I’m a little offended. I know plenty. I know what women want and what they seem to need. I’ve been with dozens, and have never to my knowledge left one unsatisfied. 

Bridget nudges the phone again. “Call her.” 

“And say what?” 

“Tell her you want to go out.” 

“She made a point about how we can’t keep doing what we did. Her father will flip.” 

“She needs you to hit the ball back, Brandon. You’re an idiot, so you didn’t volley. You wanted my advice, this — ”

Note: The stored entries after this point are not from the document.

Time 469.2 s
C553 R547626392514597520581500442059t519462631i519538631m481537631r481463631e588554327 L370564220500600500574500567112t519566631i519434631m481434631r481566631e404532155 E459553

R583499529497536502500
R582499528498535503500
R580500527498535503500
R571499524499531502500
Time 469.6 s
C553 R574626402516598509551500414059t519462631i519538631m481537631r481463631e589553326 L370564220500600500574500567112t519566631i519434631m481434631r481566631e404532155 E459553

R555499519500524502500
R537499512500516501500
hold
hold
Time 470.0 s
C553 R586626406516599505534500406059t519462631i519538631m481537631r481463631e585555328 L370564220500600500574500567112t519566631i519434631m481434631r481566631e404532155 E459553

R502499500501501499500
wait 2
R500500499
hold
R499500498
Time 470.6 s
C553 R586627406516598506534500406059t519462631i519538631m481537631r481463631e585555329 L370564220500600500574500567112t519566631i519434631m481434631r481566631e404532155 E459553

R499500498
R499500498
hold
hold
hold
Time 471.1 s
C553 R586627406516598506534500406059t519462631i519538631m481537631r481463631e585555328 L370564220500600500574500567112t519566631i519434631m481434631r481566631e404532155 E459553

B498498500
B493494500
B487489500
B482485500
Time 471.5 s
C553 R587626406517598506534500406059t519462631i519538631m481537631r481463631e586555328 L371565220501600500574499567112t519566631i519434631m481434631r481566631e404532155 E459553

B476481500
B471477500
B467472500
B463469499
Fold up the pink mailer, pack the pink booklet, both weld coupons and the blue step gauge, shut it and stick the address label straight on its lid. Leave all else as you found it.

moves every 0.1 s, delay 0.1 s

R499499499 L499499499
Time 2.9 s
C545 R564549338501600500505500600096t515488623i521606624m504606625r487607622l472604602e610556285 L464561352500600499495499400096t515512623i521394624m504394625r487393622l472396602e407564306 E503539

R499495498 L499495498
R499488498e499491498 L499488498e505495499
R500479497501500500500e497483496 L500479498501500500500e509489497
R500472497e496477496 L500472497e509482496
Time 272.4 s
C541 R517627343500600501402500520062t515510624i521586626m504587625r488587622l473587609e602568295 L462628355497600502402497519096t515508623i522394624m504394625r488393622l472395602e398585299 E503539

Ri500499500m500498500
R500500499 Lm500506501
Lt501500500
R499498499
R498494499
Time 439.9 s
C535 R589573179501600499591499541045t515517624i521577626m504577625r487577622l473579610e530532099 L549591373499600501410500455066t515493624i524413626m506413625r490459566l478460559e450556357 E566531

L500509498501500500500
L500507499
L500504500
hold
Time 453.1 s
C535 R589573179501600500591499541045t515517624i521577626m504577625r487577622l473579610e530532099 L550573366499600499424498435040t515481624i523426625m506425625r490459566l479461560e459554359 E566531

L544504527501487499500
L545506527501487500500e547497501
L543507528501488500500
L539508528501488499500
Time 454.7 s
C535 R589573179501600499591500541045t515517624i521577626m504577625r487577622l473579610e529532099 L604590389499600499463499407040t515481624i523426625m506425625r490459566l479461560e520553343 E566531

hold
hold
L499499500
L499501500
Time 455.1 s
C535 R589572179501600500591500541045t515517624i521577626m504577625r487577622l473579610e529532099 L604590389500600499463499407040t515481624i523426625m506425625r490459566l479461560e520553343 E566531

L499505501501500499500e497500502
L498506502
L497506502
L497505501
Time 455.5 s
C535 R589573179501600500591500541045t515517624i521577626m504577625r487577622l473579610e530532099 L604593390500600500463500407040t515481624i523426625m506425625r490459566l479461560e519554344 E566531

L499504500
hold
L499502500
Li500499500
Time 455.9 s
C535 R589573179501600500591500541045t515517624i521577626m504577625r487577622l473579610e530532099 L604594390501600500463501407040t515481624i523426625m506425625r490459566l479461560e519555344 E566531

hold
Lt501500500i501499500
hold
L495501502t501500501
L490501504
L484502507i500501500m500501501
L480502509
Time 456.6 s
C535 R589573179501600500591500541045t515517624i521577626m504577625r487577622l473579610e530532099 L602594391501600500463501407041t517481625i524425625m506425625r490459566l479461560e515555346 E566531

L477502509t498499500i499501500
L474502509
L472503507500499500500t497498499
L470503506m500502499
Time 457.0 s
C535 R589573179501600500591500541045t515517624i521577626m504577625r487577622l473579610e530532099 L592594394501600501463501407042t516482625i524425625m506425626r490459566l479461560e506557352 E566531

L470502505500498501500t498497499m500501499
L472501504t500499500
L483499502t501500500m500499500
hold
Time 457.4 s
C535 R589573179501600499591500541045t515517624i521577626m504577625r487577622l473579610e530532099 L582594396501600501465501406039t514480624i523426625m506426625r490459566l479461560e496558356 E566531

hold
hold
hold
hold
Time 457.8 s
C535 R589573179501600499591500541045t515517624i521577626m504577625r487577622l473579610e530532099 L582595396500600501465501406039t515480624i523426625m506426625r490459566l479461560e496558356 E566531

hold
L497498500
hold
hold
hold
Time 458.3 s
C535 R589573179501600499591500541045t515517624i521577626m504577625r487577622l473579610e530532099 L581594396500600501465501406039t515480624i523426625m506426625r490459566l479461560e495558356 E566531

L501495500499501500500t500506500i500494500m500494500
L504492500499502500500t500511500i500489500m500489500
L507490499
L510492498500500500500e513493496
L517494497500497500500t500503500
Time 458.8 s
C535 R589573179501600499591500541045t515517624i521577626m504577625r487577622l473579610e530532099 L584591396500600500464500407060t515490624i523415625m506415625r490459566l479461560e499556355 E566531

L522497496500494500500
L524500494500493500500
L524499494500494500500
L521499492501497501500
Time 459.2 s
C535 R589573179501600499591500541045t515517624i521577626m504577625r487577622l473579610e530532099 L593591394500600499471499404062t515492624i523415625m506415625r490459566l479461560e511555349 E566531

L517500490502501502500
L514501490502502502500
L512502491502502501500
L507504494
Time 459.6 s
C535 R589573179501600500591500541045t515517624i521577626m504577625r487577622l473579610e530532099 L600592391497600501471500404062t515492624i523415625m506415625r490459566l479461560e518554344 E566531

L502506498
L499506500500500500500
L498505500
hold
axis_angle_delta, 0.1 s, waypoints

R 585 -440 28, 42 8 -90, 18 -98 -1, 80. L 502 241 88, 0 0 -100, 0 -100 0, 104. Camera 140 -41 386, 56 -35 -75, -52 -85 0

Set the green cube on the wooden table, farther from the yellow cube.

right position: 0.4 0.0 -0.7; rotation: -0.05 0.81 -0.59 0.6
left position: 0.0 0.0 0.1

“I very much don’t want your advice.”  

“ — is it. All she wanted was some sort of sign that you feel what she feels.” 

“She feels ambition.” 

Bridget rolls her eyes again. “She came to see you, Brandon.” 

“To see my job site.” 

“Which she didn’t need to do. And then she stayed behind.” 

“To set the record straight. About how we’re through.” 

“Do you know how you’re through with someone? It doesn’t take an announcement — you’re just done. That poor girl came to you and put herself out there, but you ignored her.” 

Bridget is twisting all of this. She wasn’t there, so she doesn’t know. I know much better than her. Maybe I should describe it all again. I already told her everything we said and did, right down to how Riley was dressed and how her face looked and …

“You’re so full of shit.”

“Call her,” Bridget says. “Just call her, and I’ll leave you alone.” 

I pick up the phone. I have Riley’s number because she gave it to me that first night, and I haven’t deleted it because, you know, I might need it sometime. Her contact entry on my phone seems to have pulled her photo from somewhere online, and I look at it for several seconds, remembering how she was that first day, then at dinner, then meeting my lips. In that thing we can’t do again. In those moments we can’t have more of. But that raises a strange sensation within me, and I don’t like the way it feels. 

It’s not the sex that’s bothering me. 

It’s the dinner. It’s the morning in the meadow. 

I realize how much I’ve been thinking about those two intervals of time. How I’d been checking the Overlook’s schedule, more curious than ever to see what its lineup will be when it reopens. Bridget doesn’t love live music, so I guess I’d thought of inviting Mason and Riley, since I know Riley is into that. And maybe Mason wouldn’t want to come. Maybe Riley and I could go alone. And we could grab dinner again. I could make her laugh, and hear that unique kind of vocal music, too. 

Something must shift in my expression because when I look up, Bridget is giving me her most obnoxious grin. 

“What?” I say, thinking I might already know, afraid of what it might mean. 

“Call her,” Bridget repeats, “and take a chance for once in your life.”